Two-point B1 correction for CEST MRI by fusing voxel-wise interpolation and T1W voxel-clustering.

Purpose: As a sensitive metabolic MRI technique, CEST images are easily contaminated by $B_1$ inhomogeneity due to strong dependence on saturation $B_1$ . We aim to develop an efficient and robust two-point $B_1$ -correction method.

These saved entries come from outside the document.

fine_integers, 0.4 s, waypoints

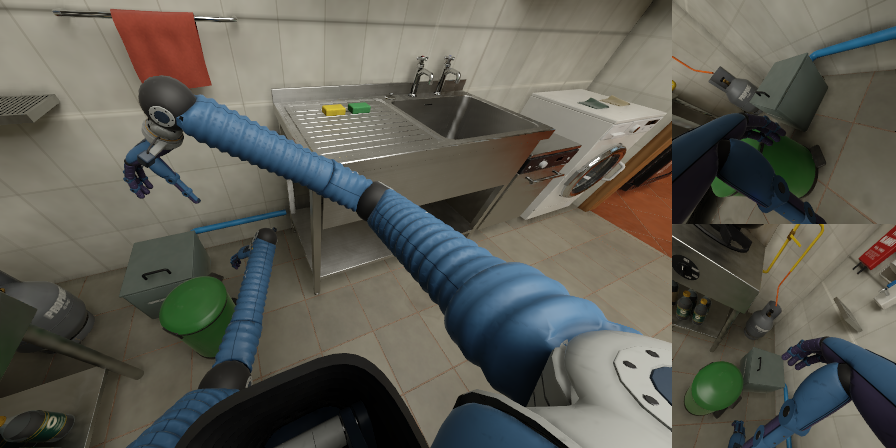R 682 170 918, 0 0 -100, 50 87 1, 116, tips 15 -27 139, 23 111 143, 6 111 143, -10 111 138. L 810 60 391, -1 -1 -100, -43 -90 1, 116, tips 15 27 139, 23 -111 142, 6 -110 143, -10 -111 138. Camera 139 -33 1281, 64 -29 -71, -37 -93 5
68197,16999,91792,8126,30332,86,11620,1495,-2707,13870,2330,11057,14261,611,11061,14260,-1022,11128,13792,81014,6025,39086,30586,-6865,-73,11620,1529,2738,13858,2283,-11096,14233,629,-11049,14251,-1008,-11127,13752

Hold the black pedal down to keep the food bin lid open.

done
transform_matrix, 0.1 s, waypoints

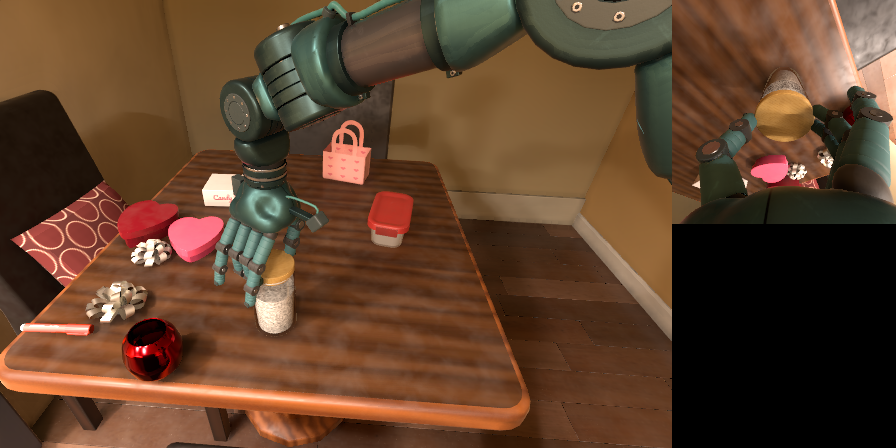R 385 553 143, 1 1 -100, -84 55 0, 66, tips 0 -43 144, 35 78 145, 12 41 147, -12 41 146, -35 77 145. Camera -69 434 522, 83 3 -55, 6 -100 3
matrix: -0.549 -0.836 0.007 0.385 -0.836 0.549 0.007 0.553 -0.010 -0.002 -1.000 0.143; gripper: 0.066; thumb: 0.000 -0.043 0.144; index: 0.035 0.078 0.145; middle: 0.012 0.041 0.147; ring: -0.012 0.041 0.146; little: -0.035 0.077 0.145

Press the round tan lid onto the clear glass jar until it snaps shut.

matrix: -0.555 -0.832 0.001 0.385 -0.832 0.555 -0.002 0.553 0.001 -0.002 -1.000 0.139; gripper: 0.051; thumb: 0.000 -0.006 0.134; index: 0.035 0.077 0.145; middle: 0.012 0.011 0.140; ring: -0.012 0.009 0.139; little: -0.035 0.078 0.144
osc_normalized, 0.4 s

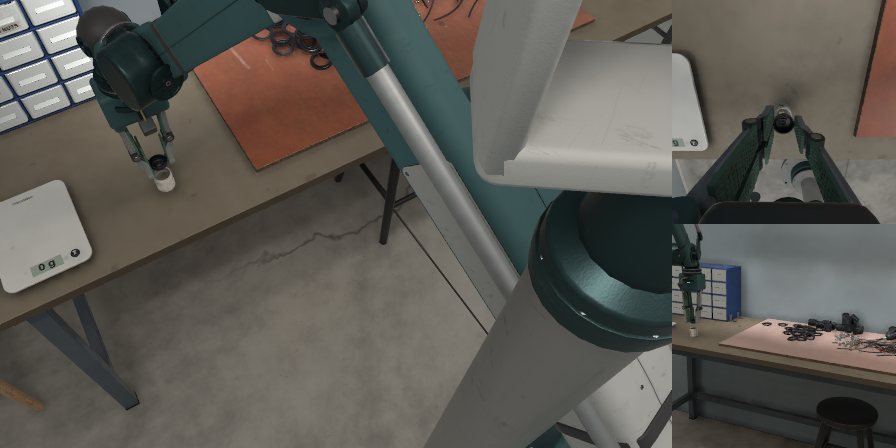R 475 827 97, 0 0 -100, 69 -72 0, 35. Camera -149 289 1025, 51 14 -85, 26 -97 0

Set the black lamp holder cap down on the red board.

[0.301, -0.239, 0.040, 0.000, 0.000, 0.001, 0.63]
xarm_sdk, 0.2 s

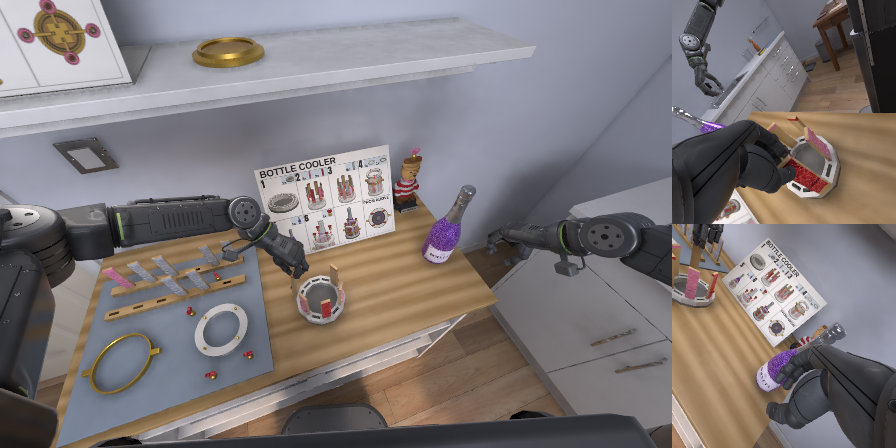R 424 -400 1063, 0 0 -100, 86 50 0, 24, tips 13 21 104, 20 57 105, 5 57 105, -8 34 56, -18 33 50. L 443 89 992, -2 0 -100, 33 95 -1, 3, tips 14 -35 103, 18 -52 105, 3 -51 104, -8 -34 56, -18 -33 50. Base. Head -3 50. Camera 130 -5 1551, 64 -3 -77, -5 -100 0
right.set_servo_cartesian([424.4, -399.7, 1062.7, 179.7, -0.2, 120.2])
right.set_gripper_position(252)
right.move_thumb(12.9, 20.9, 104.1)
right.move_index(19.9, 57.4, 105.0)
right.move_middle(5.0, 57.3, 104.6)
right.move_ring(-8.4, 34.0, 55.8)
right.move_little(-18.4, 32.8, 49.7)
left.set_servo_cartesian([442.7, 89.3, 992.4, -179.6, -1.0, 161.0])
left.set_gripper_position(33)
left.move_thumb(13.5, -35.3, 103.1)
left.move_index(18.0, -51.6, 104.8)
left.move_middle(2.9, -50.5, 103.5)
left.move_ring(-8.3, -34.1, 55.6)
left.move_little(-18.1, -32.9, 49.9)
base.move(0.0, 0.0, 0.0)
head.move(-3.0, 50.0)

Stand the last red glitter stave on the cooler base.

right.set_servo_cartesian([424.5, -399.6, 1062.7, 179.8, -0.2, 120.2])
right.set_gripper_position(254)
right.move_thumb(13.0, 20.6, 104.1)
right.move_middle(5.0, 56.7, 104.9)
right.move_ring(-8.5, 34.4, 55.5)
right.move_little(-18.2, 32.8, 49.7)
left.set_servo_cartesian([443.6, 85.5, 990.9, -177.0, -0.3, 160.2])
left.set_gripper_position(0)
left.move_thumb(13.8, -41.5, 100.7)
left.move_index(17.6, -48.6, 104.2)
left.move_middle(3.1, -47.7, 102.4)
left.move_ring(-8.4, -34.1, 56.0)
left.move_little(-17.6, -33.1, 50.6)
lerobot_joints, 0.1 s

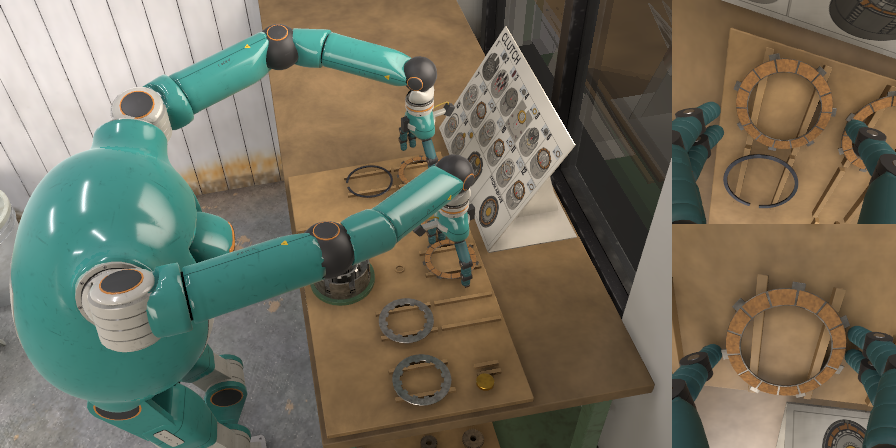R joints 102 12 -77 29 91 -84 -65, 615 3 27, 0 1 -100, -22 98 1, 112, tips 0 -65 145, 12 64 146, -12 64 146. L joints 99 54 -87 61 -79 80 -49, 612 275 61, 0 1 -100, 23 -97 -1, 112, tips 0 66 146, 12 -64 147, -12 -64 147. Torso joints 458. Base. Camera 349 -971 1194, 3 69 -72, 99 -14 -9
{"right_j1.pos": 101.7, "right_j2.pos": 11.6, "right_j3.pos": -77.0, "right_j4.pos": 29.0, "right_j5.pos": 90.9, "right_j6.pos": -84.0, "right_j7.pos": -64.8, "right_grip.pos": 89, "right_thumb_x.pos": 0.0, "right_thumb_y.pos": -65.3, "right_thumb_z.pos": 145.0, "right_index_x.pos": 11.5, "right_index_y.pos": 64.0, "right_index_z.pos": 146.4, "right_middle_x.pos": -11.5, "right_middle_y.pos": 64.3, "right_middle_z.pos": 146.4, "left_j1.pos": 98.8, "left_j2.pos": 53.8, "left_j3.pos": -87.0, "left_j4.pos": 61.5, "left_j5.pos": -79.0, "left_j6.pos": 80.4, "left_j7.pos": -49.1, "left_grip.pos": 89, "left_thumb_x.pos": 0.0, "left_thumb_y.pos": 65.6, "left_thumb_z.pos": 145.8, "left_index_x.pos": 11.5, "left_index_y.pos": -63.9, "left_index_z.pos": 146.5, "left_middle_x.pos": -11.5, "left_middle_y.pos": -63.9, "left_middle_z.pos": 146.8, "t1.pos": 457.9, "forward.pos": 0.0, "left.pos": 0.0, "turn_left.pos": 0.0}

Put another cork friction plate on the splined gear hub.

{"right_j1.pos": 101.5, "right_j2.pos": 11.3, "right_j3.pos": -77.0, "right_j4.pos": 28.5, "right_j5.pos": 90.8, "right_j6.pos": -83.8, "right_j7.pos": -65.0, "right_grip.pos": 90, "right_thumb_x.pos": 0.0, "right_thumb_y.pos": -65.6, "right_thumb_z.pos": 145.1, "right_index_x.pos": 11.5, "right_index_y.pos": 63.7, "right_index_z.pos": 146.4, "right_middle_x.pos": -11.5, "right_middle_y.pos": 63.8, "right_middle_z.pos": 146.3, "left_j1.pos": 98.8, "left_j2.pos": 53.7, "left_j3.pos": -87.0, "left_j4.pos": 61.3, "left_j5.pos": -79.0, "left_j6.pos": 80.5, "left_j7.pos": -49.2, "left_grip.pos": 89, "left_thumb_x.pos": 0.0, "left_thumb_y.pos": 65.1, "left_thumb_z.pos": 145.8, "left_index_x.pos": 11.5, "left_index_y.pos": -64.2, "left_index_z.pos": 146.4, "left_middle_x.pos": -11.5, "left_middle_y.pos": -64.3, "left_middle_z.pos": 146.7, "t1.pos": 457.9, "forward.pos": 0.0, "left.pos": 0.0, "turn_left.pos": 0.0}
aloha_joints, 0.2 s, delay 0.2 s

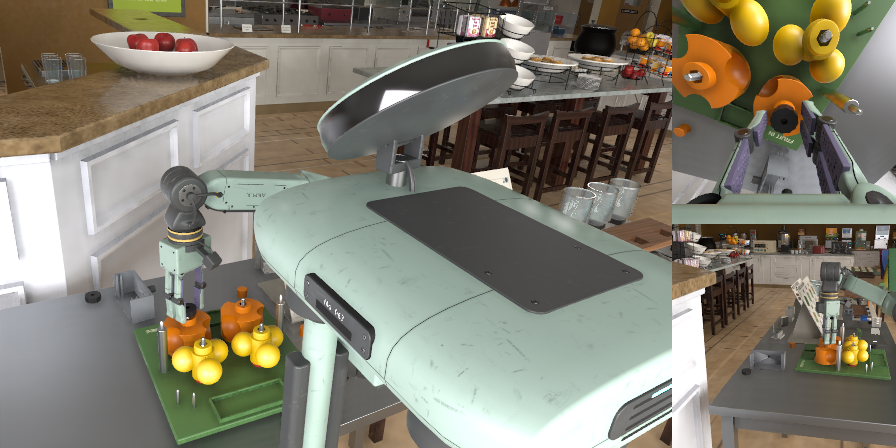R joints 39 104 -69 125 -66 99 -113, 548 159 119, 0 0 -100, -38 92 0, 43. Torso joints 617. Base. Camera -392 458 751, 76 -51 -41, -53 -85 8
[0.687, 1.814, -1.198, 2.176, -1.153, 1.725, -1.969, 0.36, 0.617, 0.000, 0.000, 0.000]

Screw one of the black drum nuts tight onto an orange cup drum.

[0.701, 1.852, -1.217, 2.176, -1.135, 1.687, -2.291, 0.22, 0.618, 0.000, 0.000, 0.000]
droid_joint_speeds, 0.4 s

Methods: The proposed method only acquires CEST images under two saturation $B_1$ 's, { $B_{1,\text{high}}$ , $B_{1,\mathrm{low}}$ }, with desired $B_1$ in between. Besides, voxel-wise Z- $B_1$ interpolation (branch A), we performed another Z- $T_1$ - $B_1$ calibration (branch B), which divided image voxels into bins according to the $T_{1}w$ image and fitted a Z- $B_1$ curve for each bin. To ensure each voxel adopts a better-corrected value, we fused the images corrected from both branches, according to a mask predicted by a retrospectively trained model. For validation, glutamate CEST (GluCEST) experiments of phantom and healthy volunteers were acquired on a 5T scanner. A total of 14 $B_1$ pairs from 2.4μT to 3.6μT were evaluated, with the 7- $B_1$ -correction as gold standard.

Results: Across glutamate phantoms with three distinct layouts, branch B demonstrated reliable correction performance for 14 $B_1$ pairs, achieving a mean absolute error (MAE) of Z(3 ppm) ≤ 5% in all 42 experiments. For six healthy volunteers, branch B yielded Z(3 ppm) images that closely matched the 7- $B_1$ correction, and the MAE distributions proved robust to voxel-binning, fitting strategies, and the choice of $B_1$ pair. After fusion, all volunteers displayed better structural similarity index measure (SSIM), than the lower ones corrected by either branch.

Conclusions: By only acquiring two ${B_1}^{\text{'}}s$ , our $B_1$ -correction strategy proved comparable performance to multi- $B_1$ methods, exhibiting robustness to $B_1$ selection and slice positions.